Die als kleines/leichtes Sturmboot 39 (le.Stubo 39) bezeichneten Boote bewährten sich im Kampfeinsatz 1939 und 1940 während der Feldzüge in Polen und Westeuropa, wurden im Anschluss in verschiedenen Formen bei den Versuchen im Rahmen der Vorbereitung zur Landung in England getestet und auch 1941 beim Angriff gegen die UdSSR verwendet.
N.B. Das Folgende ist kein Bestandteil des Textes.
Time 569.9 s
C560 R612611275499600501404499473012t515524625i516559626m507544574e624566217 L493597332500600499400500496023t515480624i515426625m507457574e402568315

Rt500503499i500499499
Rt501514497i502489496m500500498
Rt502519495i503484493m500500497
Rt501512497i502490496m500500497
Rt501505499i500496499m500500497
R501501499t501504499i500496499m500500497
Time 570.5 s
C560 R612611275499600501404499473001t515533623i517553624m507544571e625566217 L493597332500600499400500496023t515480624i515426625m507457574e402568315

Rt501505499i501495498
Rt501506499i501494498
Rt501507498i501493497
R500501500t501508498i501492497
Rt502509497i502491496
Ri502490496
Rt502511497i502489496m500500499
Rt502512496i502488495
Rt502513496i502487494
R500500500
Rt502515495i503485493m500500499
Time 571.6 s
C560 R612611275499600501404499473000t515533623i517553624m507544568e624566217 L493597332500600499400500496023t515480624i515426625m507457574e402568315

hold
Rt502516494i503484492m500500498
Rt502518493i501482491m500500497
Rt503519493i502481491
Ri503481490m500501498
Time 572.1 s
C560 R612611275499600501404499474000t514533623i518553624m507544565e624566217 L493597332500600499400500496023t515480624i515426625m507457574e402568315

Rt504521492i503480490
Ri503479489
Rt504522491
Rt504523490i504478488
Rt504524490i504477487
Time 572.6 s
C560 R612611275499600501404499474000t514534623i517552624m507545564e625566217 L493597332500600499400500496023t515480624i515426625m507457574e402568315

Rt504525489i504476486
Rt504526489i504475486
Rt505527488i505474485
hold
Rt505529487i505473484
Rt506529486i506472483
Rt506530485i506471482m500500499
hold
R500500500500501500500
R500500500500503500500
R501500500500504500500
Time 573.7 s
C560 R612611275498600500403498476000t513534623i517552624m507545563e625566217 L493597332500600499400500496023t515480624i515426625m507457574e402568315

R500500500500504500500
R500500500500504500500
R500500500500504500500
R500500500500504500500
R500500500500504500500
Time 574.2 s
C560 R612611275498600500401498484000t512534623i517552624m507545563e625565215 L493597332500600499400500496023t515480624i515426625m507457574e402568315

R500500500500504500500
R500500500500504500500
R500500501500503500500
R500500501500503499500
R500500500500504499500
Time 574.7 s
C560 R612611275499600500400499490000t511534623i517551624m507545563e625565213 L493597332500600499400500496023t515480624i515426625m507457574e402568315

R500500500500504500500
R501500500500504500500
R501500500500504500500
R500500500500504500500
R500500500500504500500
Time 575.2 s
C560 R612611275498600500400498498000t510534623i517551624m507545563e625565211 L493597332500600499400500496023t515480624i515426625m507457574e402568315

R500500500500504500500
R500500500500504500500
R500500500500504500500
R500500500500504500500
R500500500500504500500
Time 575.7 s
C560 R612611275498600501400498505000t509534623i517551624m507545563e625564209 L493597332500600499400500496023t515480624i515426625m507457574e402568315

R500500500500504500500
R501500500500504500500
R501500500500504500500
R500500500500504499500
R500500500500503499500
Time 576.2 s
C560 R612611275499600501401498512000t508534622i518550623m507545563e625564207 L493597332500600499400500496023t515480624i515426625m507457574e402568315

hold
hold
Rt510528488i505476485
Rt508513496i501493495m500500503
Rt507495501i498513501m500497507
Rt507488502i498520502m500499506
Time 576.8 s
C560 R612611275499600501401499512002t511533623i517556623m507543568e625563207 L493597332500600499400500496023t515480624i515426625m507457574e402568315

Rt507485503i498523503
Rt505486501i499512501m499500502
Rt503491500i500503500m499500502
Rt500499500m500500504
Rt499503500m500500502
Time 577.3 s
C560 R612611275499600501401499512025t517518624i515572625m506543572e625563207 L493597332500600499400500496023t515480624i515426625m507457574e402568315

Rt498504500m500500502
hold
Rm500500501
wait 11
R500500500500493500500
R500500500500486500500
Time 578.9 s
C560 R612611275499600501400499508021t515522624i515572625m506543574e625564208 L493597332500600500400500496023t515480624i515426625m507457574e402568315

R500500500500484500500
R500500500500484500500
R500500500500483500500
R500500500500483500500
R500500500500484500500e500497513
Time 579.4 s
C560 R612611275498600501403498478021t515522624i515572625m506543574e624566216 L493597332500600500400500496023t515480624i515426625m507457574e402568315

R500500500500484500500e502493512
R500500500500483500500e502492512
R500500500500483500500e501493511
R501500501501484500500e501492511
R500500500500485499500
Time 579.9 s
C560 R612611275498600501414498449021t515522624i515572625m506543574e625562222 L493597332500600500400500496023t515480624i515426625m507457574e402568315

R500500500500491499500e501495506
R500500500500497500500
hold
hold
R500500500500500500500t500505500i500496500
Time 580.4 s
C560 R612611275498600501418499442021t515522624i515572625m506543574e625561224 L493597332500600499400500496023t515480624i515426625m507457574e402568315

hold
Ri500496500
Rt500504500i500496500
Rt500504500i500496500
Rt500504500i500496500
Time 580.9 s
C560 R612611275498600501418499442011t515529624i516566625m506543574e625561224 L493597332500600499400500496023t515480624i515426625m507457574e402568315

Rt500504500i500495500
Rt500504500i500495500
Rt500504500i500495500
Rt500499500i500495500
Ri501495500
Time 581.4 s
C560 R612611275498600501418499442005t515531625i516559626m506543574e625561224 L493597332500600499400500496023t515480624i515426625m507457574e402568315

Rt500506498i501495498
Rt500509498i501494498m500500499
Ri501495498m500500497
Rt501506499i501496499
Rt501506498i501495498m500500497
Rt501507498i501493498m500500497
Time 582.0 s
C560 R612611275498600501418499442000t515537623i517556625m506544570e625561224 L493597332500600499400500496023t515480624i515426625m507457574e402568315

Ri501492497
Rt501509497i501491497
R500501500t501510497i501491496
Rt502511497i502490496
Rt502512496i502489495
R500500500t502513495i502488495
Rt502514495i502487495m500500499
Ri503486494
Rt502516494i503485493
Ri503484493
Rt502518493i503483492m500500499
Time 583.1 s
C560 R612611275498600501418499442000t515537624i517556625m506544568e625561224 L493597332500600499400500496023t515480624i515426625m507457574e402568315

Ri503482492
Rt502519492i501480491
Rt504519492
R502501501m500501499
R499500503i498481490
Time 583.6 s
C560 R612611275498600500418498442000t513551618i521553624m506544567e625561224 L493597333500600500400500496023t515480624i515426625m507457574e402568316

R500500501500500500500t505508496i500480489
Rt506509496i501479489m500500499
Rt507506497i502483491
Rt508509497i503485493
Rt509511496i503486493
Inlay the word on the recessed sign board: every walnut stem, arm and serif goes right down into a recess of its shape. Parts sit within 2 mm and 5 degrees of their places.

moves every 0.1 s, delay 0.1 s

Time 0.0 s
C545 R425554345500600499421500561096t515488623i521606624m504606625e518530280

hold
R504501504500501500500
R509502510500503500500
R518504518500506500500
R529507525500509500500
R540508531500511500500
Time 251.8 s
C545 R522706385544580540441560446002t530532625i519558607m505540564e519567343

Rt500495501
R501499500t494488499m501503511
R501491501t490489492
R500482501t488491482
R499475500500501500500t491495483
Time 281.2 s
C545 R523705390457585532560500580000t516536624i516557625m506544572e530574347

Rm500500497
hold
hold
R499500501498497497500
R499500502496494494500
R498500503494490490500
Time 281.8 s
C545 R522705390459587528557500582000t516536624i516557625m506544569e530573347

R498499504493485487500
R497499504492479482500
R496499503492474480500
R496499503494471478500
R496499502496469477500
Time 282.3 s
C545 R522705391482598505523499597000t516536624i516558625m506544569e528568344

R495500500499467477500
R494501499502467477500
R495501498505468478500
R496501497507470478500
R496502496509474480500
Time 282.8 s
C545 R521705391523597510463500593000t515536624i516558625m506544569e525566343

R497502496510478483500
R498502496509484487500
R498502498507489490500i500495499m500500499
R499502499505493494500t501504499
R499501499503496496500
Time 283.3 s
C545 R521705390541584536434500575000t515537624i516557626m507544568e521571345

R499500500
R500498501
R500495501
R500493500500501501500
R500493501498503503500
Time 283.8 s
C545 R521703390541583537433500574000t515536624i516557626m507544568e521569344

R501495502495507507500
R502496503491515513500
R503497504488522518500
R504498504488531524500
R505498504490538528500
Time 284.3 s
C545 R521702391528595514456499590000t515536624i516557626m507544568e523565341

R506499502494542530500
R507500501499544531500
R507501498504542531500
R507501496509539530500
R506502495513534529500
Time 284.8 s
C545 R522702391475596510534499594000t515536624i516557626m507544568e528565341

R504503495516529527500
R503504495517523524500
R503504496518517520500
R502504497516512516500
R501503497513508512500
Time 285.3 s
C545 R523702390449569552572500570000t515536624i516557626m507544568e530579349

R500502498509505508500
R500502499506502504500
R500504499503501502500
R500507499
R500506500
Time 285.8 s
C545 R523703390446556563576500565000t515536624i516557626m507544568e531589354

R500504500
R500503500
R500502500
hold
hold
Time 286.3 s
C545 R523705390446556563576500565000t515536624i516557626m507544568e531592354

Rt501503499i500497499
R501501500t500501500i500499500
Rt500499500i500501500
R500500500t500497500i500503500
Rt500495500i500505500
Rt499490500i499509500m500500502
Hier zeigten sich jedoch die Grenzen der Einsatzmöglichkeiten der gegen Seegang anfälligen Boote und ihrer neu entstandenen Truppenverbände (Sturmbootskommandos). Nach teilweise erheblichen Verlusten während der Eroberung der Baltischen Inseln im Herbst 1941 führte der Wunsch nach einem seetüchtigen Sturmboot zur Entwicklung und bereits ab Frühjahr 1942 zu dessen ersten Erprobung. Der als großes/schweres Sturmboot 42 (s.Stubo 42) bezeichnete Bootstyp wurde bis Kriegsende serienmäßig gebaut und bewährte sich wie sein kleinerer Vorgänger.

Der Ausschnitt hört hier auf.